Estos datos enardecen a Duhalde, quien ayer barruntaba ante los pocos íntimos con los que se permite una mínima sinceridad: «¿Quiénes son los cómplices del delito? ¿Lo son también los intendentes que él tiene alrededor? ¿West, Amieiro, Scarabino, Magnanini?». La enumeración fue tan precisa que demostró que el argumento estuvo bastante tiempo en las meditaciones presidenciales. Mueve piezas Duhalde mientras se queja. Un grupo de técnicos de la Jefatura de Gabinete comenzó a estudiar desde ayer, aunque más no sea de manera intimidatoria, las condiciones por las cuales podría ser intervenida la provincia de Buenos Aires.

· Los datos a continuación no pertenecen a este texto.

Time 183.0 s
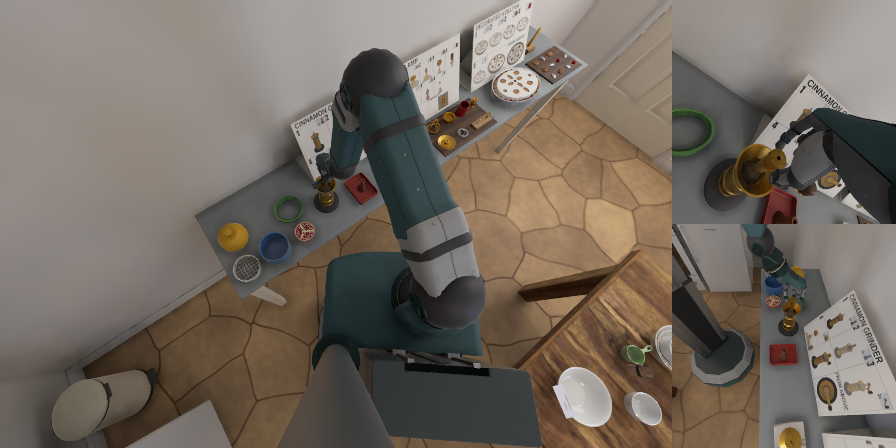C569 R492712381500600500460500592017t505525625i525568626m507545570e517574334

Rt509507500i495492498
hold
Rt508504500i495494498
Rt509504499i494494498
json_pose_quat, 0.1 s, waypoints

El mandatario sabe a quién encargar el trabajo: Alfredo Atanasof -junto con Juan José Alvarez-es uno de los candidatos a suceder a Solá, sobre todo si fuera cierto el desdén que manifiestan los Duhalde por la gobernación. El jefe de Gabinete tiene una red de simpatizantes en los sindicatos municipales, que él condujo. También en La Plata Duhalde mueve su mano, alentando el acoso de Osvaldo Mércuri sobre Solá: a medida que el gobernador se aleja de Olivos, el jefe de los diputados de la Legislatura se va mostrando más opositor al Ejecutivo provincial.

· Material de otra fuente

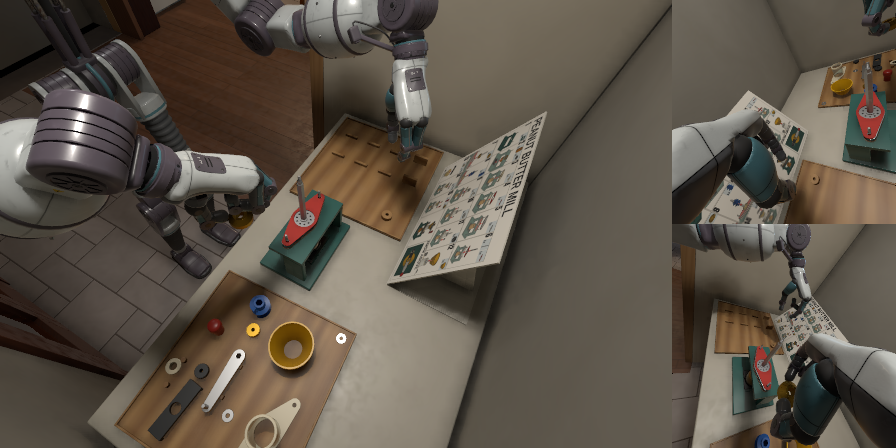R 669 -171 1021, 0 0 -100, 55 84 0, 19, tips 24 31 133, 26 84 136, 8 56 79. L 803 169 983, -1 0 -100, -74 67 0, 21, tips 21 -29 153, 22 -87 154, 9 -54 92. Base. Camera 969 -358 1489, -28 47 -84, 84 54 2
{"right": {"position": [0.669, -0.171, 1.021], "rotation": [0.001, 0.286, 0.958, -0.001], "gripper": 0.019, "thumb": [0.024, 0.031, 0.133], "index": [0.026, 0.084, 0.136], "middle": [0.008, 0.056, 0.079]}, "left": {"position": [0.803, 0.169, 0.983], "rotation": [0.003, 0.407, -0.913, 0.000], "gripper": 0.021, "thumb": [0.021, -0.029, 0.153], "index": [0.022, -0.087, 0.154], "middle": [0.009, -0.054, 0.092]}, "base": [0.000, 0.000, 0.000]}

La competencia está lanzada y en Olivos, anoche, Duhalde exponía otro razonamiento: «Cometió una gran torpeza Felipe. Hablando como habla y permitiendo que se digan las cosas que dicen a su lado (por las afirmaciones de Sain), se ha puesto en contra a todo el partido en la provincia. ¿Querrá ser candidato por afuera?». En esa casa se escucharon inquietudes similares, preguntas retóricas como las de Duhalde, no hace tanto tiempo. La escena es distinta, como sucede siempre en la historia, pero no tanto: Fernando de la Rúa comenzó también con esas ironías a advertir que Carlos Chacho Alvarez dejaba de ser un aliado para convertirse en adversario. En las dos escenas, eso sí, está «Juampi» Cafiero, siempre partícipe de discordias. Es cierto que el conflicto ahora es más grave: si había o no coimas en el Senado, como denunció Alvarez, podía provocar espanto moral en la población; que haya o no una interna sanguinaria en las calles del conurbano produce pánico, más si la Policía Bonaerense -como advirtió Sain-delinque para llenar los bolsillos del duhaldismo. De esa frase el Presidente no podrá salir jamás. impu-i ertas.

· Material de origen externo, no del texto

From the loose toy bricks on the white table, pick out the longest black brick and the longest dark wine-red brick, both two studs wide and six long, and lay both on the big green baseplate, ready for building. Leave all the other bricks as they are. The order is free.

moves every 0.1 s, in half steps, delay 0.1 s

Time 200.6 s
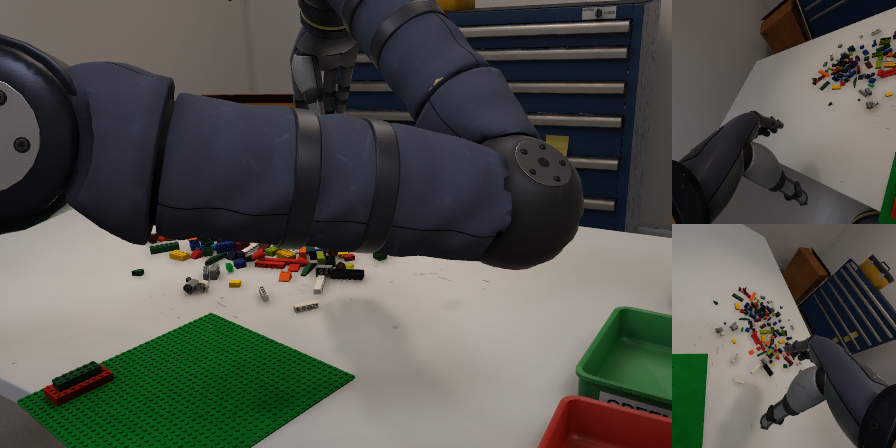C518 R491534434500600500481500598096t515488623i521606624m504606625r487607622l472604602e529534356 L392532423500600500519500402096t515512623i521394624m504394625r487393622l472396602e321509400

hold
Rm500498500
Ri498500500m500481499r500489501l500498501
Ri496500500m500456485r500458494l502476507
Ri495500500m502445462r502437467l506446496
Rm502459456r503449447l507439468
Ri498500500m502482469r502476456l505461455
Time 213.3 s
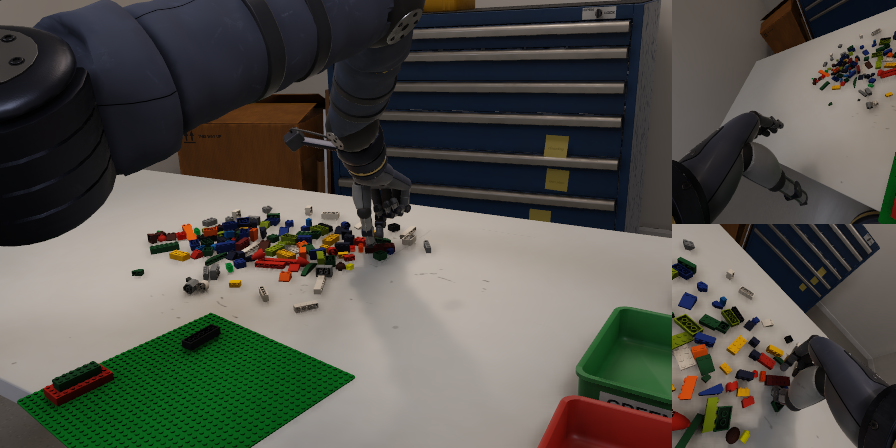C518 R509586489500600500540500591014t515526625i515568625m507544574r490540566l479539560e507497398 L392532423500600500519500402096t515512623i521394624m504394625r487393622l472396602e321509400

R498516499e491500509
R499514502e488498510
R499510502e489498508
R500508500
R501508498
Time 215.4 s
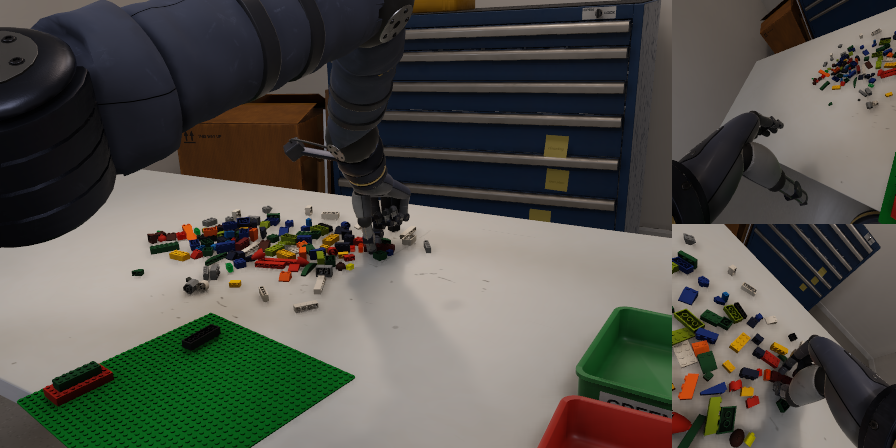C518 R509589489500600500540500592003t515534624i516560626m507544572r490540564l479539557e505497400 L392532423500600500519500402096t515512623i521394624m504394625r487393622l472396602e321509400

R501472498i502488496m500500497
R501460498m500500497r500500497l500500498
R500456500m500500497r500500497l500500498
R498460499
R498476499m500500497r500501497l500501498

Varios intendentes bonaerenses con los que Duhalde conversó ayer percibieron esa animadversión hacia Solá, sólo que cifrada en términos políticos: «El que no esté con la candidatura de (José Manuel) De la Sota y con mi conducción debe considerarse mi enemigo».

De las irreverencias de Sain (ningún parentesco con Jorge Zaím, famoso como Jorge Asís) a la raya marcada por Duhalde en el piso del PJ hay solamente un paso. Porque lo que acaba de salir a luz es un fenómeno que transitaba la política de manera subterránea: la separación de Solá del liderazgo de Duhalde. Es sabido que el gobernador, arrepentido de haber recibido al cordobés De la Sota en La Plata -sobre todo de compartir esa mañana una incómoda conferencia de prensa-, se ha declarado prescindente en la pelea por la candidatura presidencial del peronismo. Es este proceso el que inquieta al Presidente, sobre todo porque no se trata de algo aislado.

• Drenaje

Hace semanas que en el duhaldismo se verifica un drenaje que la débil candidatura de De la Sota no consigue obturar. Aldo Rico visitó el despacho de Duhalde 15 días atrás. Un colaborador del Presidente advirtió a un curioso: «'El ñato' está ahí adentro y 'Negro' le está haciendo juntar los tacos». Era falso: Rico salió de allí y se sumó al carro de Adolfo Rodríguez Saá. Ayer, en San Justo, el intendente de Magdalena, Luis Collabianchi, se entregaba al menemismo delante de Alberto Pierri. Se sumó a Blas Altieri (Pinamar), Sergio Bivort (Pilar), Luis Patti (Escobar) y Enrique «Patón» Pérez (Balcarce), quien recibirá al riojano el viernes próximo. Sólo faltaría que Alberto Ballestrini se declarara prescindente en la contienda para que Solá se convierta en el más llamativo representante de un nuevo ejército «enemigo», por usar la palabra de Duhalde.